Mixed vanadia-titania-silica catalysts (3 or 6 wt% V2O5, and 16-34 wt% TiO2) were one-pot prepared by sol-gel and hydrothermal methods in the presence of surfactants. Sodium silicate (25.5-28.5% silica) or tetraethylorthosilicate was used as a precursor for silica; tetraisopropylorthotitanate or titanyl acetylacetonate, for titania; and vanadyl sulfate or vanadium acetylacetonate, for vanadia. Cetyltrimethylammonium bromide, octadecyltrimethylammonium bromide, or dodecylamine was used as a surfactant.

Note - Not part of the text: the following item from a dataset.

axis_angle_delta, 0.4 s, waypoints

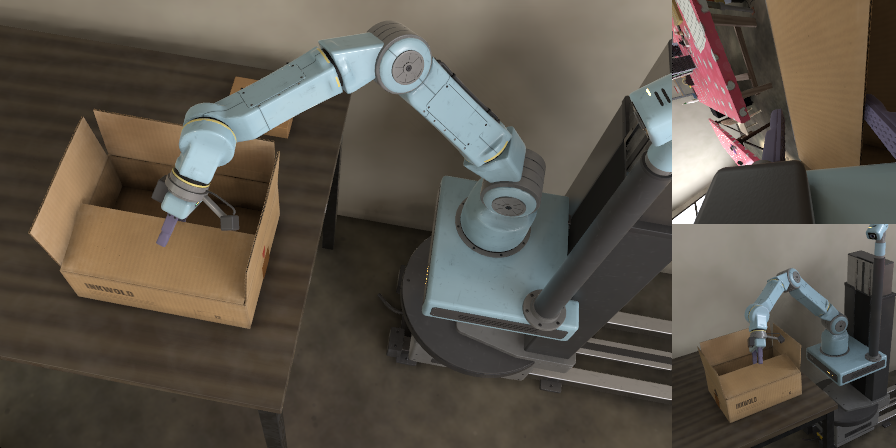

The catalysts were characterized by adsorption and desorption curves of N-2 at 77 K, NH3-DRIFTS, H-2-TPR, XRD, in situ Raman spectroscopy, XPS, and TEM. The catalysts were tested in NO reduction with ammonia using a total flow rate of 100 ml/min and a feed composition of nitric oxide 0.1 vol%, ammonia 0.1 vol%, oxygen 3 vol%, in helium. Vanadia was found to be entrapped in these catalysts as V(V) species in which the population of V=O monomeric bonds strongly depended on the dispersion. Titanium also existed in a very oxidated state, and for high dispersions it adopted a tetrahedral coordination. These structures led to surfaces on which mainly Lewis acid sites are effective under reaction conditions. Under such conditions, the dominant route followed an Eley-Rideal mechanism, yielding in such a way very high activity and selectivity. A comparison with a conventional V2O5-TiO2 catalyst led to the conclusion that the intrinsic activity of one-pot prepared polymeric sol-gel catalysts is higher. (C) 2003 Elsevier Science (USA). All rights reserved.